1072, IBU 103, EBC 19, 7% ABV
Pale Malt 97.6%
Malt 2.4%
Mash at 66°C, 90 minutes
Northdown Hops to 103 IBU, 60 boil time, 75% by weight
Northdown Late Hops, 10mins, 25% by Weight
Sounds pretty authentic apart from: highish gravity, the crystal malt and the contemporary hop variety. So a modern authentic-ish IPA then!
The whole experiment nearly became scuppered when the first cask of beer exploded in the Canary Islands. I have a feeling that if Pete or Steve had read W H Roberts ' "Scottish Ale Brewer", for instance, they might have reduced the gravity of their IPA a bit, increased the attenuation and maybe, just maybe, avoided the dreaded "exploding cask syndrome". But then, what do I know? Still it does up the drama of the narrative. So, you ask, how did the beer fare? What was it like when it arrived in India? Really— don't be a cheapskate—buy the book and find out.
While we are on the subject of the book, rather than the content, it's a shame that the book doesn't have a proper stitched binding because I am sure that I will re-read and refer to it quite often. Also it is a shame that there are a few typographic errors and some pretty poor proof reading. On a happier note, I like the cover and, I wonder, is that the elephant from the pub just above the title? I rather think it is.

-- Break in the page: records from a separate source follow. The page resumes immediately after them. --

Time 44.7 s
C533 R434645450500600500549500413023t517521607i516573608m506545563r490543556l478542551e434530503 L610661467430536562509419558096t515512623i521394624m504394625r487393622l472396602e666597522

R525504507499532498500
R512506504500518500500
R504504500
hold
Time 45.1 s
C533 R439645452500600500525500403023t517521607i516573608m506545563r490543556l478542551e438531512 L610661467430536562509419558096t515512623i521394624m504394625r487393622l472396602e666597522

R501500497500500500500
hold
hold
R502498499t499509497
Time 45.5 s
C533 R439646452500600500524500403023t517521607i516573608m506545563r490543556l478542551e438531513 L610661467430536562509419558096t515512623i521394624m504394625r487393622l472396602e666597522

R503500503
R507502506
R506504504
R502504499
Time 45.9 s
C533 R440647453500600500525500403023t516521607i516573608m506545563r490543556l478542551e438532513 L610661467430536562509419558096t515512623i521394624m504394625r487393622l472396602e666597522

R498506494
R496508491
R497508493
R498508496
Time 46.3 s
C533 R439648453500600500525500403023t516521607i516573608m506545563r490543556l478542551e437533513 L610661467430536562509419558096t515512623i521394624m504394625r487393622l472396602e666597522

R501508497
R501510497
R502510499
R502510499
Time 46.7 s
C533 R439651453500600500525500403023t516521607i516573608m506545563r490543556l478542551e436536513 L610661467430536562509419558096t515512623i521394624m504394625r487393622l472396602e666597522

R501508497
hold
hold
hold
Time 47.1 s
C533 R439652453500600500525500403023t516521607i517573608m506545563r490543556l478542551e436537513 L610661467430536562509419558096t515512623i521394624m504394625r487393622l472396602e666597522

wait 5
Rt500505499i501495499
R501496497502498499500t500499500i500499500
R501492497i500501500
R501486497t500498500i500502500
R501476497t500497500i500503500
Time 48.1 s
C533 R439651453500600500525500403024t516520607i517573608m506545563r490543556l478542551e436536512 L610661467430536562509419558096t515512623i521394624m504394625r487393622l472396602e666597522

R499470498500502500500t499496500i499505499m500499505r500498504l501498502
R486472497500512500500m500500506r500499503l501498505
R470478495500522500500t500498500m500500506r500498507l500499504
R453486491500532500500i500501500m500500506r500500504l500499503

Pete has a theory about the change that IPA underwent on the way to the subcontinent. He points out the similarity with journey which madeira experienced on the way there (maderia was the drink in India before IPA supplanted it). Casks of the wine were transported pretty much the same way as IPA and underwent significant and beneficial change. The Maderian wine producers found that the high temperatures were the thing. When they lost their trade to India (and hence the maturation the wine underwent in the holds of the East Indiamen) the wine producers began to heat their wine up in store, either by gradually moving the casks from the lower to the upper floors of their warehouses or by the artificial heating of the storage vessels.
Oh yes, I think I forgot to say, this is also a very funny book. Laugh out loud funny in places, much to my embarrassment on a couple of occasions.
You see? This book has everything, humour, drama, tears, exotic locations, beer. What more could you want? Go on buy a copy, you won't regret it.